TED talks became a bit like the ten biblical plagues crossbred with Genesis 1:28 (be fruitful, and multiply) and a strictly enforced scripted reality TV format: the plentitude of mandatory upbeat ideas worth spreading has even been infecting non-TED talks, some talked about ideas are strictly chemtrails for academics, many the presenters with their trained TED-stage personalities are almost as bad as the cloned startup pitchers churned out by the countless accelerators.
Still, I went to TEDx BerlinSalon on Democracy. And, really, it was worth it. Mostly because of one talk. Lawrence Lessig on HOW DIGITAL DESTROYED DEMOCRACY (not yet posted).
In a nutshell, his reasoning goes like this:
- In the 19th century, elites governed, had (mostly) no idea what their subjects thought, and the people got their information from very fragmented local media.

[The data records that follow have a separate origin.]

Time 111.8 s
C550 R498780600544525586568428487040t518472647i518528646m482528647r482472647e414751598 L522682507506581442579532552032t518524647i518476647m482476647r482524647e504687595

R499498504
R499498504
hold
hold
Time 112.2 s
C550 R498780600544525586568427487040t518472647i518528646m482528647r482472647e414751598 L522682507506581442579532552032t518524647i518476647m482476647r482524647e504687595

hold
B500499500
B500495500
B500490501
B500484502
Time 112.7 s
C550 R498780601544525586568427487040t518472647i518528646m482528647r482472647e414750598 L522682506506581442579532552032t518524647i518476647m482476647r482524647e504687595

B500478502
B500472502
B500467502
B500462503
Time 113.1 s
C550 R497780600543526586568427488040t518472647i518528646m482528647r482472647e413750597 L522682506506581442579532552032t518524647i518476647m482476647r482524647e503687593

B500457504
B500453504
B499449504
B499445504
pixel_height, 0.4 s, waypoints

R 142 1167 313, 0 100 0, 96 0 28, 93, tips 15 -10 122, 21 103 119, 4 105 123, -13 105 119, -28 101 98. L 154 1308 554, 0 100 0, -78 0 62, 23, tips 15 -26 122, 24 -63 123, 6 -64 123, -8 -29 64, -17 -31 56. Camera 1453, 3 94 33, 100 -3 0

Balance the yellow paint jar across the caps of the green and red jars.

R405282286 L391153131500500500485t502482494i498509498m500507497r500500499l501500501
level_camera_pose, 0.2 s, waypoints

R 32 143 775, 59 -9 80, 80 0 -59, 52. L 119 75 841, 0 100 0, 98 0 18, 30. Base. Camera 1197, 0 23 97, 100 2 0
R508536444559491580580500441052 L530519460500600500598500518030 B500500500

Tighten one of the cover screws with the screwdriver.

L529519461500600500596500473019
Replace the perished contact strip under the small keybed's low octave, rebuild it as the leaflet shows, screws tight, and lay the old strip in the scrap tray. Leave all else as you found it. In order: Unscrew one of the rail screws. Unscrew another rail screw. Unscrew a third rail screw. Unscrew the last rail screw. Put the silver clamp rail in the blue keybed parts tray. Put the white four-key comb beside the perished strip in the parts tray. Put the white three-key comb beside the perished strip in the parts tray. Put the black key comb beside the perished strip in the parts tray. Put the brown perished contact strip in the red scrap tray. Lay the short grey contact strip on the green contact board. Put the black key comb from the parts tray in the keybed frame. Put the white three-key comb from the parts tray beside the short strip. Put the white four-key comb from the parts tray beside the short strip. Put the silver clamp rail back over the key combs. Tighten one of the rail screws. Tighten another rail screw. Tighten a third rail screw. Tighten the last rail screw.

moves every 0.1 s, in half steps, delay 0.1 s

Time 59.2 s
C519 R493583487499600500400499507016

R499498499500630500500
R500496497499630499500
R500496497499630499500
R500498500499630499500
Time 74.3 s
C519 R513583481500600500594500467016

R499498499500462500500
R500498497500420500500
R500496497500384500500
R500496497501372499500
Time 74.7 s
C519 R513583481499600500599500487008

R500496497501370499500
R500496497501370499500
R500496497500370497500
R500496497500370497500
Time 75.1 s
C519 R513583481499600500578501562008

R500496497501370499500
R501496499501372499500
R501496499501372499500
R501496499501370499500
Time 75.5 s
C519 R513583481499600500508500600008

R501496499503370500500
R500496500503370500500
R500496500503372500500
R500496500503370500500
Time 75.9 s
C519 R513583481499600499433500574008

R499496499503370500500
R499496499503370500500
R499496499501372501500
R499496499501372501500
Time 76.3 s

- In the 20th century, broadcasting mainstreamed cultures and opinions, George Gallup came up with statistically relevant polling methods, and governing included feeling the pulse of what’s happening in the minds of their people.
- In the 21st century, we’re back to media fragmentation – but now combined with hyper-competition and a built-in feedback loop.
In the 19th century, the fragmentation of media was mostly defined by locality. Local competition, of it existed, may have been fierce – but, due to the immense CAPEX and OPEX was quite limited.
In the 21st century, media has morphed into opinion factories with potentially global reach. The limiting resources aren’t capital or allocable spectrum, but our limited attention span. Polarization not only shouts for attention, it does it by playing towards our tribal instincts. Us vs. them is the cheapest way to create a pretend-relationship – but comes at a price: it becomes a problem for democracy.
Lessig’s case is quite convincing. By locking tribes into micro-medial echo chambers, our societies loose their connecting tissue. We, the people, make sense about our surroundings, our lifes by story telling. That’s why media matters. Media is about helping us to connect the dots. And, compared to other ways, like a preaching every Sunday in a church, media scales very, very well – making it a core building block of societies comprised of millions and millions of people. But if this building block is converted into trans-local tribalism, the effects are noticeably bad.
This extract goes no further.